UPPER TOWNSHIP - Local sport fishermen want to keep striped bass off the commercial menu for the time being.

Members of the Strathmere Environmental Fishing Club on Saturday said they oppose a plan to open federal waters to striped-bass fishing for fear the relaxed rules would lead to immediate overfishing. This is one long-suspected culprit for the game fish's decline in the 1970s and 1980s.

Michael Doebley, spokesman for the Washington-based Recreational Fishing Alliance, told a roomful of fishermen at the Strathmere Volunteer Fire Hall to keep the federal ban in place.

"Anglers need to stand up on this one and be good conservationists," he said.

Federal law prohibits commercial or recreational anglers from keeping striped bass caught between three miles and 200 miles offshore from Maine to Florida. New Jersey allows recreational fishermen to keep as many as three stripers per day within three miles of shore.

No commercial fishing is allowed.

But now that striped-bass numbers have rebounded, commercial and recreational fishermen alike want the federal waters reopened.

The new zone would be a huge draw for local charter boats, said Dick Herb, who runs two boats out of Avalon.
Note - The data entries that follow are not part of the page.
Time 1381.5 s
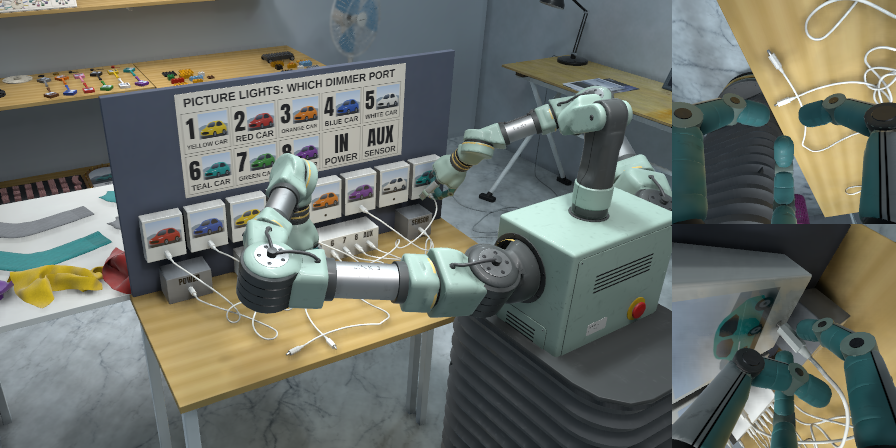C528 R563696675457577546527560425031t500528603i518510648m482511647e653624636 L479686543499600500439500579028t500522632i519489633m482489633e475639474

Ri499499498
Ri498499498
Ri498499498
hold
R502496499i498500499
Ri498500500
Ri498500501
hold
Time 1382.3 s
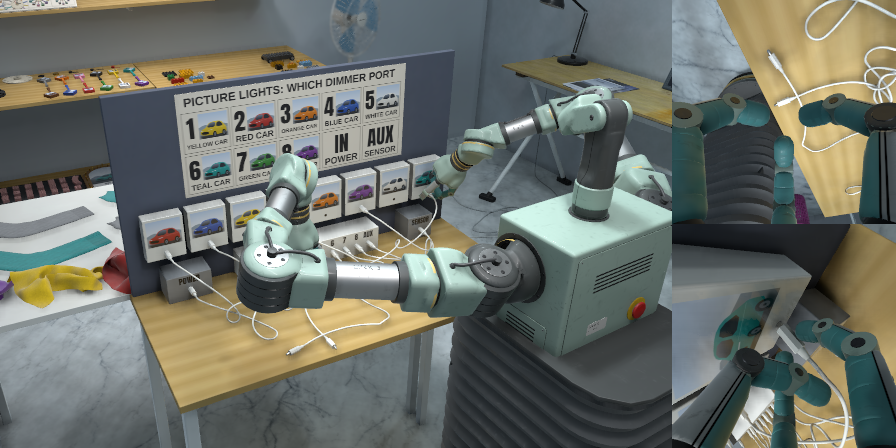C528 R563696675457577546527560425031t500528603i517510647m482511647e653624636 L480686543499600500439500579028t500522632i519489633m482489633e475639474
Some of the biggest striped bass are found only far offshore beyond the 3-mile limit.

Herb, who also sits on the New Jersey Marine Fisheries Council, said the law does not deter some of his competitors from poaching fish outside the boundary.

"I've lost a fair number of striper customers because they know I won't go out there," he said. "I get customers who ask me, 'Captain, are you going to cheat?'

"If the zone stays closed, let's enforce it," Herb said.

Recreational fishermen and commercial fishermen have a longstanding feud in New Jersey because they compete for the rights to the same fish. But U.S. Rep. Frank LoBiondo, R-2nd, said both sides share a common interest when it comes to stripers.

"Many environmental groups want to shut fishing down altogether. Recreational and commercial groups are coming together against radical environmental groups that want no hunting and no fishing," LoBiondo said.

Indeed, the New Jersey chapter of the Sierra Club opposes any easing of restrictions on striped-bass fishing unless federal studies conclude doing so would not harm bass numbers, Director Jeff Tittel said.

But Tittel disagreed that environmental groups such as the Sierra Club are at odds with all anglers.

"Most of the time, we side with the recreational guys, who are usually better on the environmental side," he said.

State Sen. Nick Asselta, R-Cape May, Cumberland, Atlantic, said any future decision on stripers should consider the economic impact on the state's economy. Anglers flock to the shore in the late fall for striper action, particularly in the Delaware Bay.

On Saturday, at least one gillnet fisherman spoke in favor of keeping the federal waters free of commercial fishermen.

"I was afraid someone would throw something at me," commercial fisherman Ed Blane joked as he stood up among the crowd of recreational anglers.

"You'd be waking a sleeping giant. Everyone would be there. They'd cream them," he said.